Após conhecermos que algo é, resta-nos saber como ele é – o seu “quomodo” – para, afinal, sabermos o que ele é (quid sit). No caso de Deus, porém, já que não temos como conhecer o seu “quomodo”, não há, por conseguinte, como sabermos o que Ele é (quid sit). Destarte, aqui, teremos que proceder de forma diferente. E o modo como procederemos é o seguinte: conquanto não possamos conhecer o como Deus é (quomodo sit) ao conhecermos as suas criaturas, podemos, ao menos, averiguar o como Ele não é (quomodo non sit). Daí estarmos em condições de verificar, pelo menos, o que Ele não é (quid non sit). Isto se dará do seguinte modo. Afastaremos dEle tudo o que for indigno e incompatível à sua natureza. Desta feita, poderemos chegar a determinar, ainda que tão somente de forma negativa, o que seja a natureza divina.

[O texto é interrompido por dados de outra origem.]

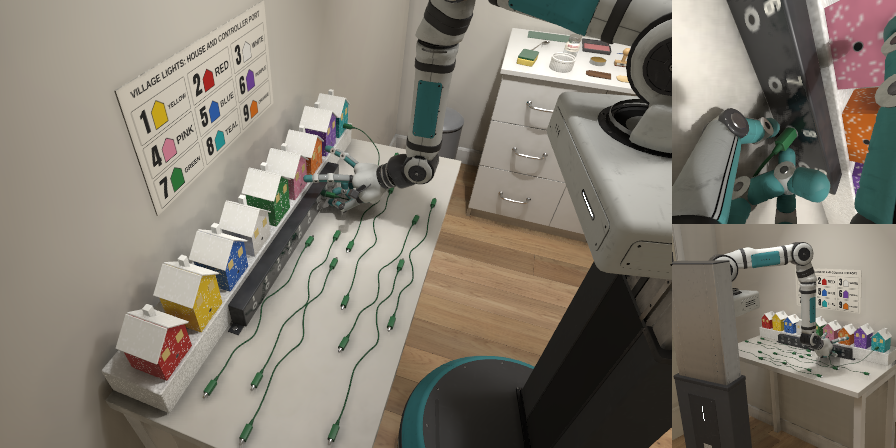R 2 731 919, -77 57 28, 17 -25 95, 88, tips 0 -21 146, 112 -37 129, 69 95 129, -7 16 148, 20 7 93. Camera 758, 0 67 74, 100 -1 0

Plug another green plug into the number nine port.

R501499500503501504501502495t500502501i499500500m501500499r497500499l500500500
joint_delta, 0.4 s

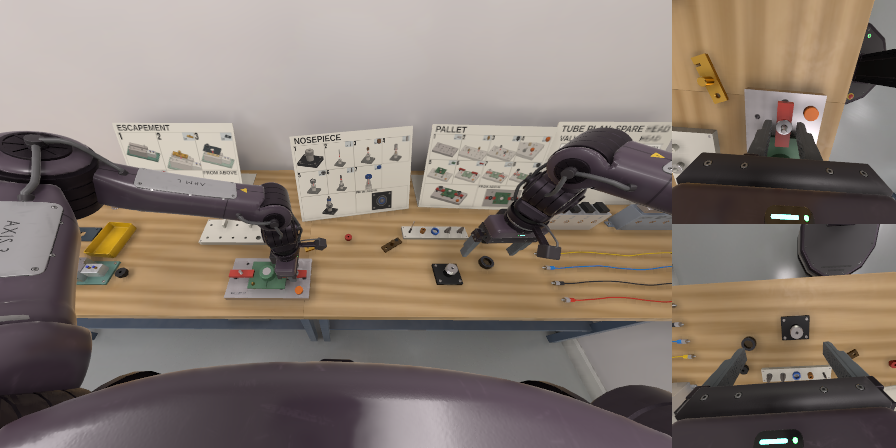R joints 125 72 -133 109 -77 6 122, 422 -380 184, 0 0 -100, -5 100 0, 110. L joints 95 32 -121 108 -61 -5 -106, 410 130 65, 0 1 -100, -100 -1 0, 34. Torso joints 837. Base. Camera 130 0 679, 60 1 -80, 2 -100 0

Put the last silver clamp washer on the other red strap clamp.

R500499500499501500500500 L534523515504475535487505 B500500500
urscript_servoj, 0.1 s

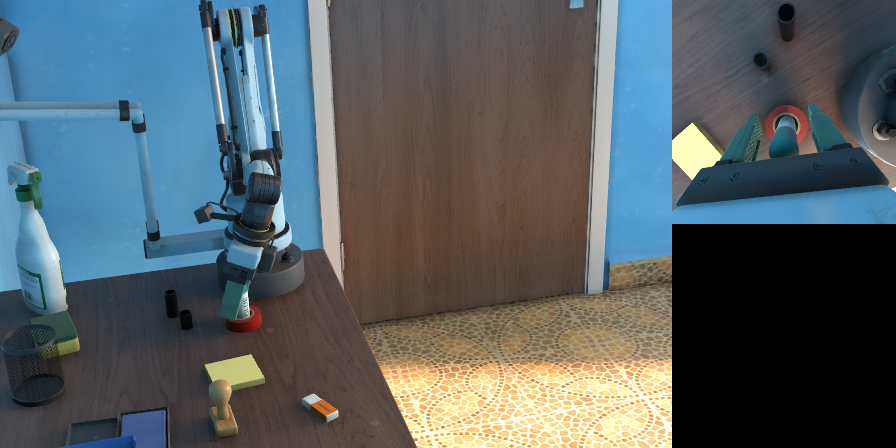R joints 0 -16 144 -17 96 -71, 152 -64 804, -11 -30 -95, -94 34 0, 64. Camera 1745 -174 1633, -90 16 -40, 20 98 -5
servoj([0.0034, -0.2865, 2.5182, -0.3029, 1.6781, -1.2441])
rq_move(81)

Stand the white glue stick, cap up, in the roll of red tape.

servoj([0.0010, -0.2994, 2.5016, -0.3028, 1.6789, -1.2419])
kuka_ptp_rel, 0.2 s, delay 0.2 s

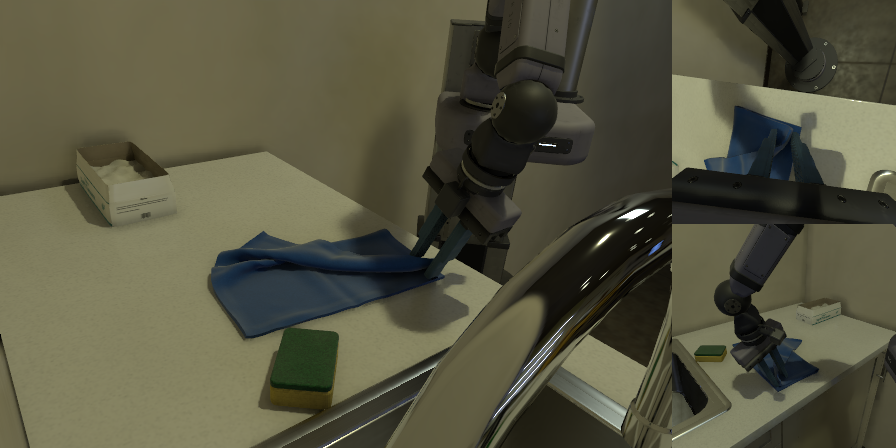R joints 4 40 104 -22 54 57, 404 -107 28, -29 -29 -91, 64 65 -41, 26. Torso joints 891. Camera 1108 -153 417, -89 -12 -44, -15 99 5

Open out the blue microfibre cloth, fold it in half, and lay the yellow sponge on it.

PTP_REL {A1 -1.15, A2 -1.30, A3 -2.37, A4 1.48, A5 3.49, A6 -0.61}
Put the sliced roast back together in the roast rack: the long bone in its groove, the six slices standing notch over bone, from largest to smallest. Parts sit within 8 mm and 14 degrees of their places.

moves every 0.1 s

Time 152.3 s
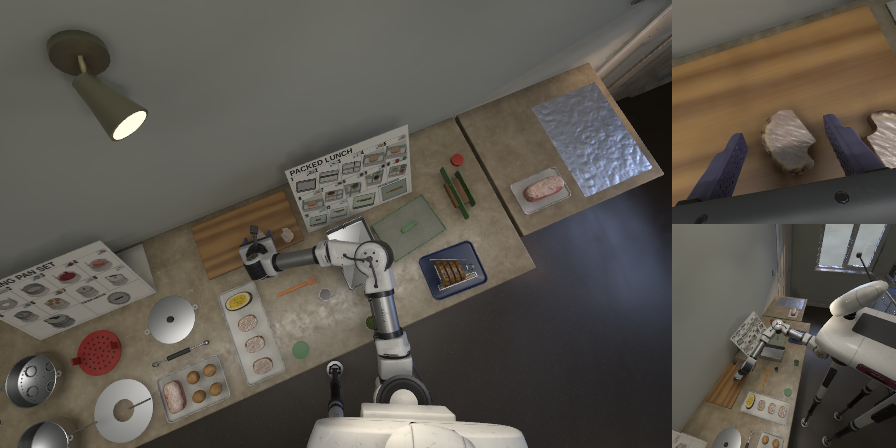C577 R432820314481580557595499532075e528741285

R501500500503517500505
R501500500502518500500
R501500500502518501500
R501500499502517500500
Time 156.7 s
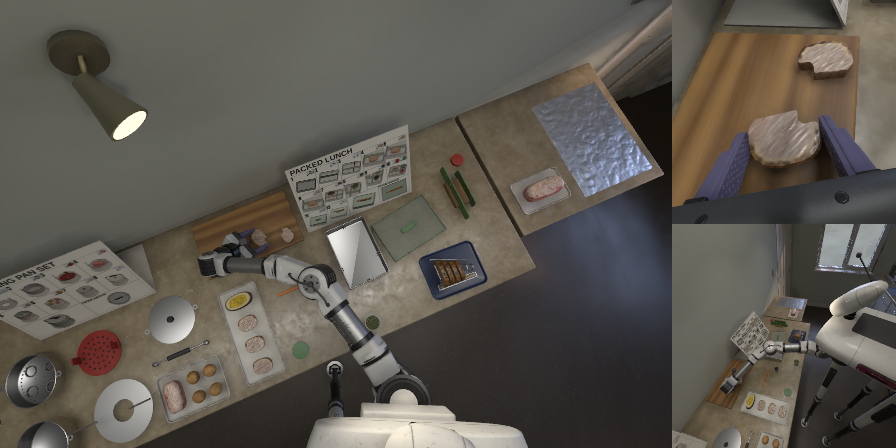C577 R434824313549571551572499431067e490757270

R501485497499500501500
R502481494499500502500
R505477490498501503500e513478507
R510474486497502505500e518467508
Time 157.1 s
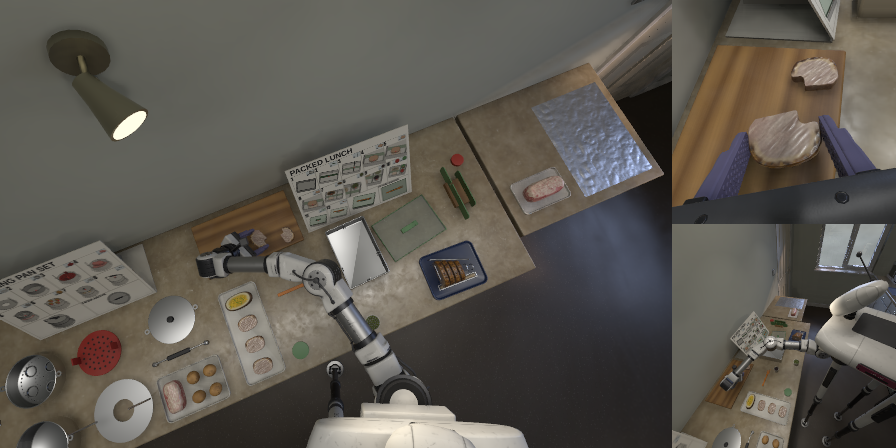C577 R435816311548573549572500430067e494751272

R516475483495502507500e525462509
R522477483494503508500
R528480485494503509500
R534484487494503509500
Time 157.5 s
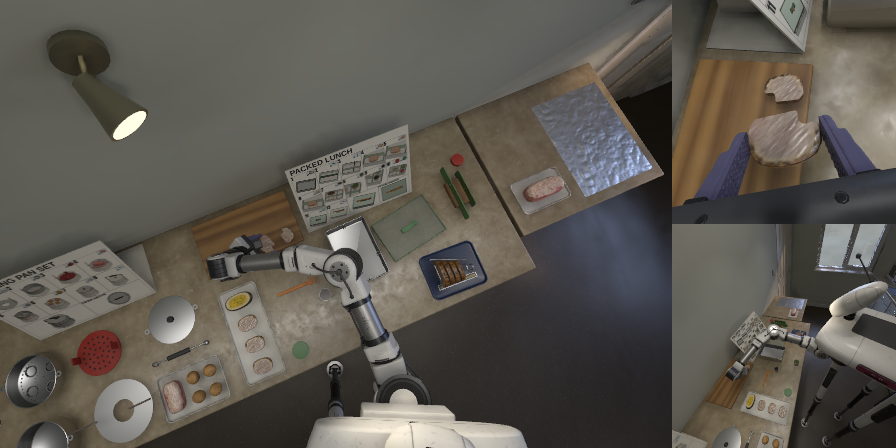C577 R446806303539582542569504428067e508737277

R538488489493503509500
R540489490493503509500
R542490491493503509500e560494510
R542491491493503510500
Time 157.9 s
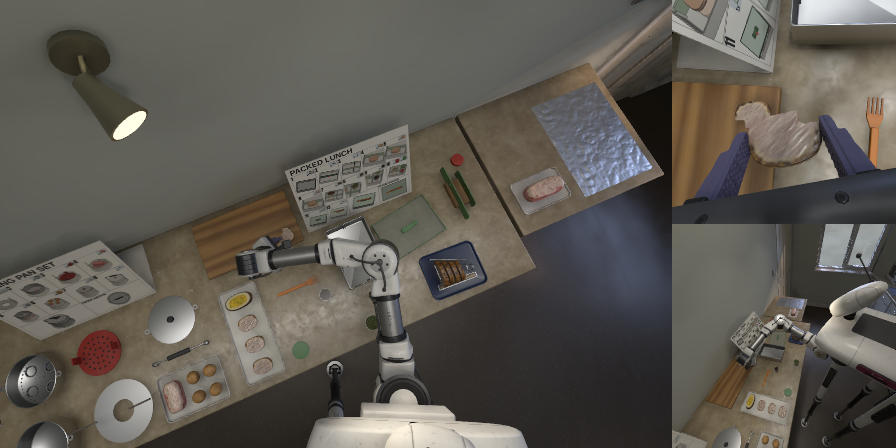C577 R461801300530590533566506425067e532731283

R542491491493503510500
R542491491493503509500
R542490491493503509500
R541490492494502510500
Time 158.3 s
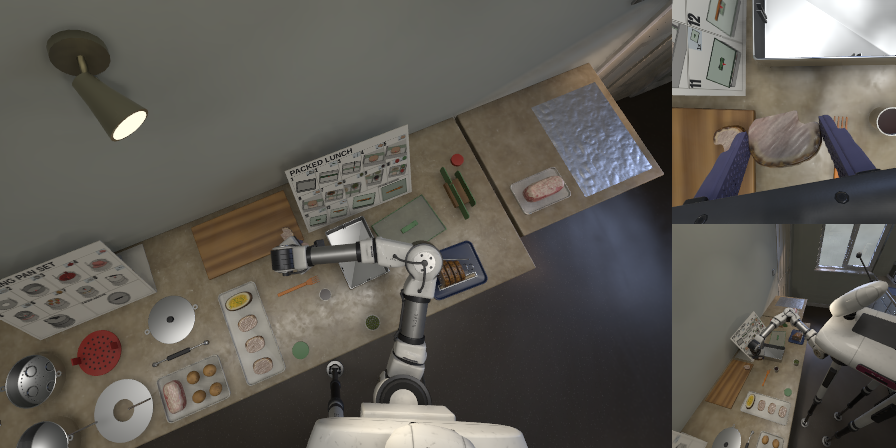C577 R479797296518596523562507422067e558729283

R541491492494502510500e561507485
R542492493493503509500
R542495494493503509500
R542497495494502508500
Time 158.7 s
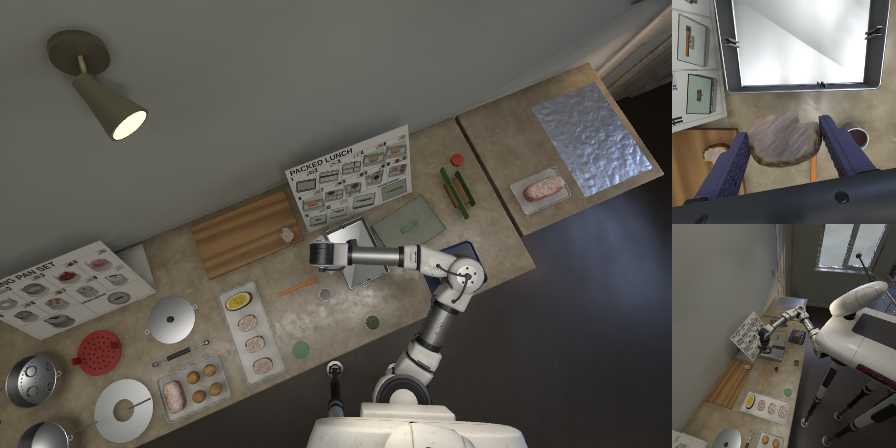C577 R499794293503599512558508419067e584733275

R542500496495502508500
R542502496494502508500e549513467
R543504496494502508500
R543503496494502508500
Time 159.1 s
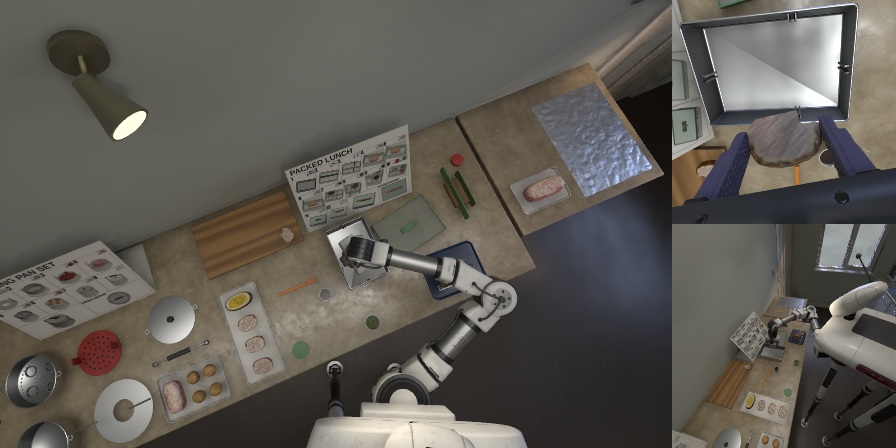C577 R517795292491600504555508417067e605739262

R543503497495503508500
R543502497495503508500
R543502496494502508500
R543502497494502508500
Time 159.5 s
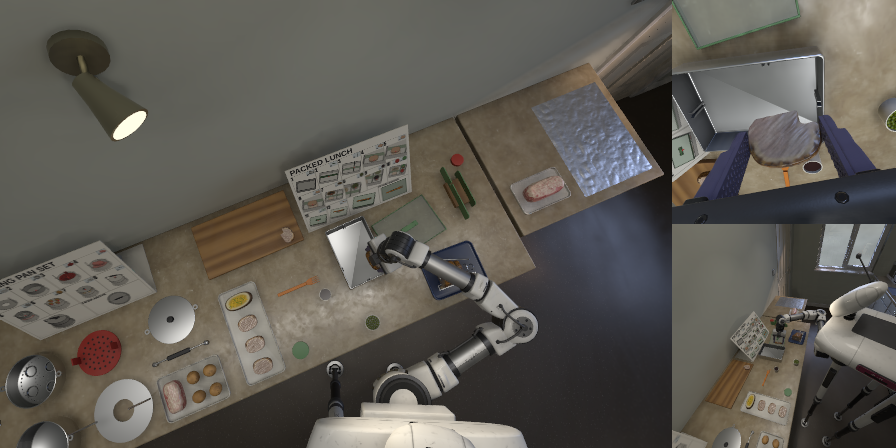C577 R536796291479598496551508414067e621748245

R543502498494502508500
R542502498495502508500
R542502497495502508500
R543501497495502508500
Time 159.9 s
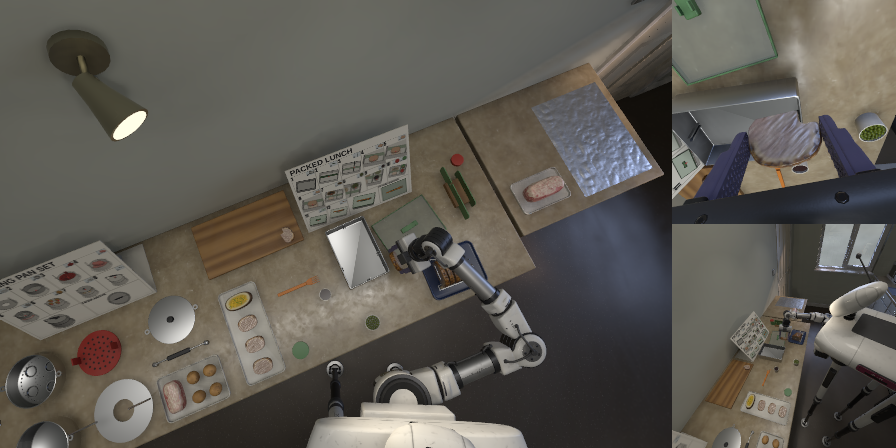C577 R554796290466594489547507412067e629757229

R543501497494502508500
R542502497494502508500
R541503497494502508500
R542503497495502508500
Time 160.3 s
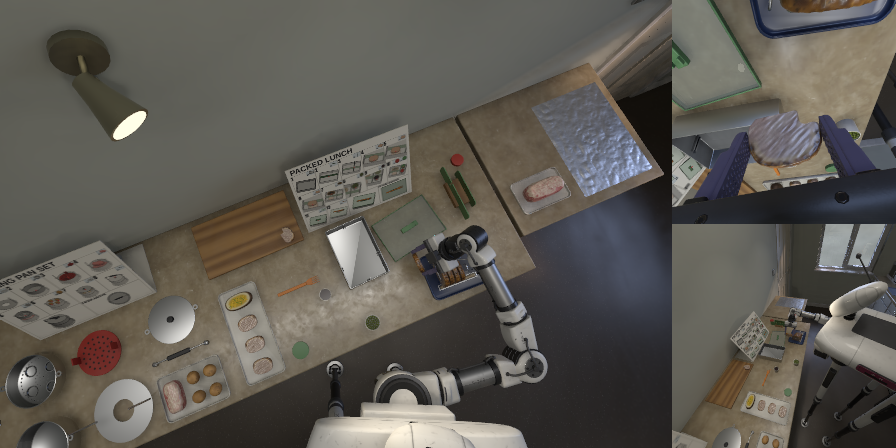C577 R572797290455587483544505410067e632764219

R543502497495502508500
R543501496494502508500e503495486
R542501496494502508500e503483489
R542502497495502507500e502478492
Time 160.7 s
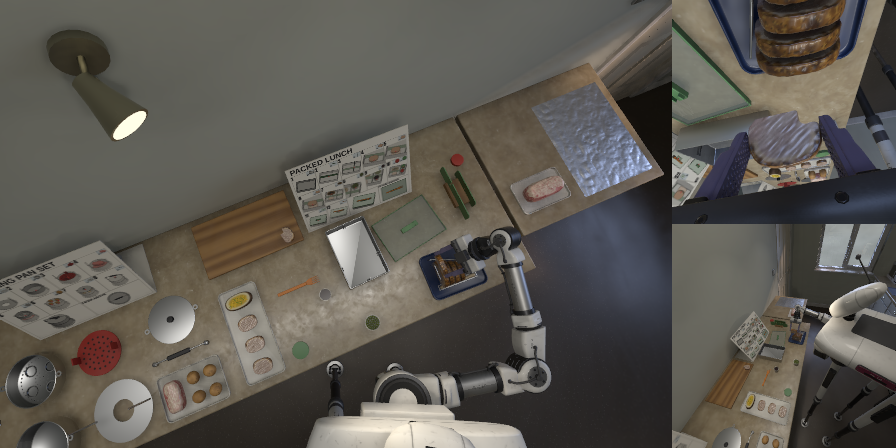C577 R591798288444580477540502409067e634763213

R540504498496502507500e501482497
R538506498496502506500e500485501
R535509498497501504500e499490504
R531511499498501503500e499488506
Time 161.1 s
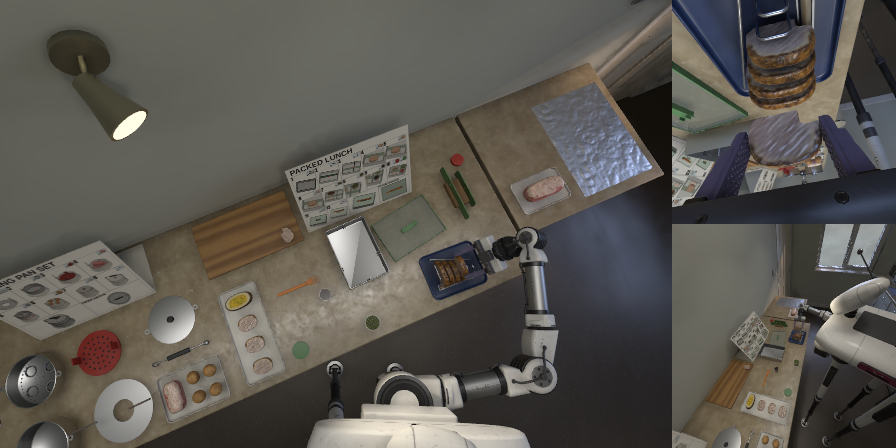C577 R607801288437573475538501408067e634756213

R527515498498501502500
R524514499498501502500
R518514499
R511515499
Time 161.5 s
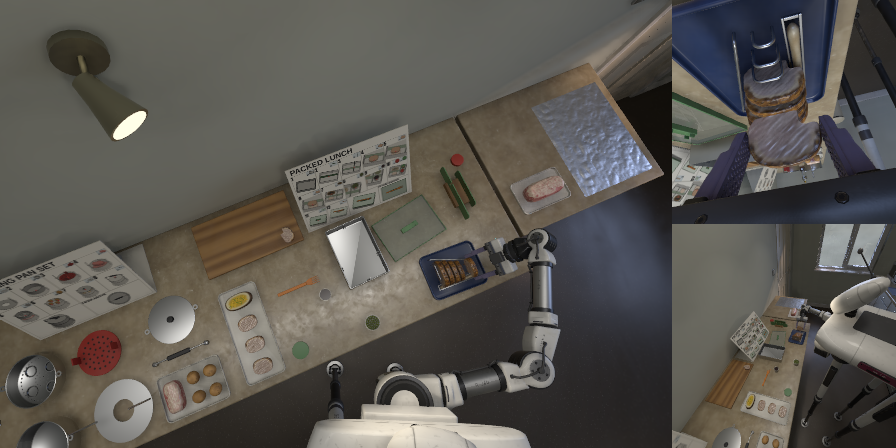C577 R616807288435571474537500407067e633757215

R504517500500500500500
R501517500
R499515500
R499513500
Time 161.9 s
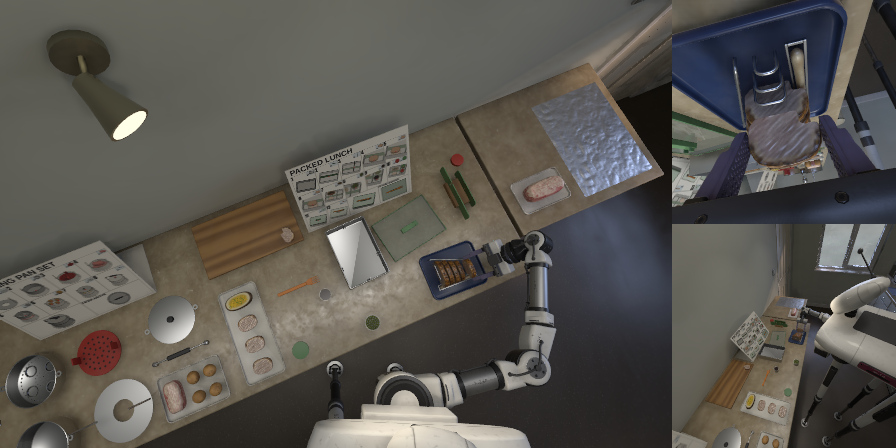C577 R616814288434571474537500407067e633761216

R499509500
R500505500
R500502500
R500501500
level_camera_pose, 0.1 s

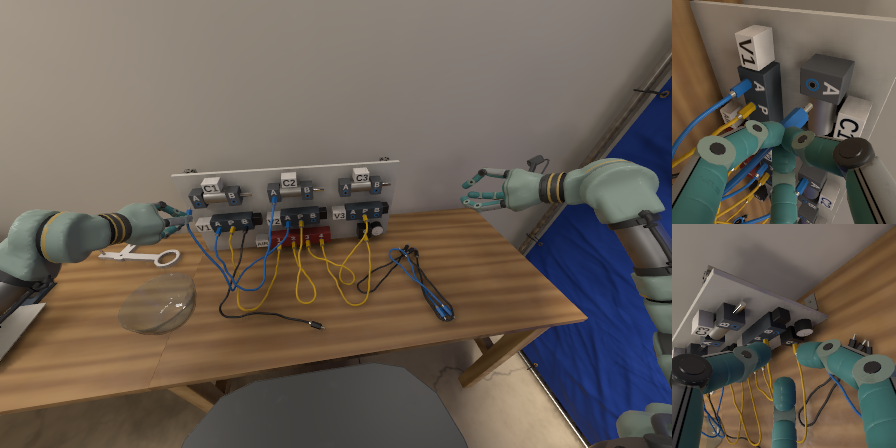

Sem embargo, nesta empreitada, a primeira coisa que Tomás descarta da natureza de Deus, é toda e qualquer forma de composição. De fato, a simplicidade é o primeiro atributo de Deus a ser arrolado pelo Aquinate. De resto, é o mais importante a ser estabelecido. Com efeito, a constatação da simplicidade divina não é senão uma dedução procedente das próprias cinco vias da existência de Deus. Tal dedução consiste em afastar dAquele cujo ser é simplesmente e unicamente ser (esse), toda forma de não-ser, ou seja, tudo aquilo que o pudesse limitar no seu ser (suum esse), afetando, desta feita, a sua unicidade. Portanto, no fim do estudo da natureza divina, reencontrar-nos-emos com o mesmo Ato Puro de Existir que as das cinco vias nos atestaram: “Que se pode esperar achar ao término da análise que se anuncia, senão o ser puro de tudo aquilo que não seja o ser?”
Com efeito, o estudo da natureza divina em Tomás é um corolário espontâneo das provas da existência de Deus. Sendo assim, será a constatação da simplicidade divina o pressuposto de todos os demais atributos divinos, pois será ela que nos irá explicitar o que já estava antes implícito na própria demonstração da existência do Ato Puro de Existir. Deste modo, o estudo dos atributos divinos será como que um prolongamento das provas da existência de Deus e seu desenvolvimento natural, esclarecendo-nos o que é condizente ou não com a natureza deste Ato Puro de Existir. De sorte que a questão da simplicidade divina é o fundamento de qualquer estudo dos atributos divinos.
No presente texto, tentaremos fazer o mesmo caminho que Tomás percorreu para chegar à simplicidade divina. Antes de tudo, apresentando as razões, excluiremos a possibilidade de Deus ser um corpo. Em seguida, eliminaremos a possibilidade de que a substância divina seja composta de matéria e forma. Após isso, passaremos a afirmar a identidade, em Deus, entre essência e substância. Continuando, esmeraremos por tornar claro que em Deus existe uma identidade entre essência e ser (esse), que o torna um Ato Puro de Existir. Nisto consiste a simplicidade divina: a identidade entre substância, essência e ser. Concluiremos contemplando alguns corolários inferidos a partir da absoluta simplicidade do Ipsum Esse Subsistens.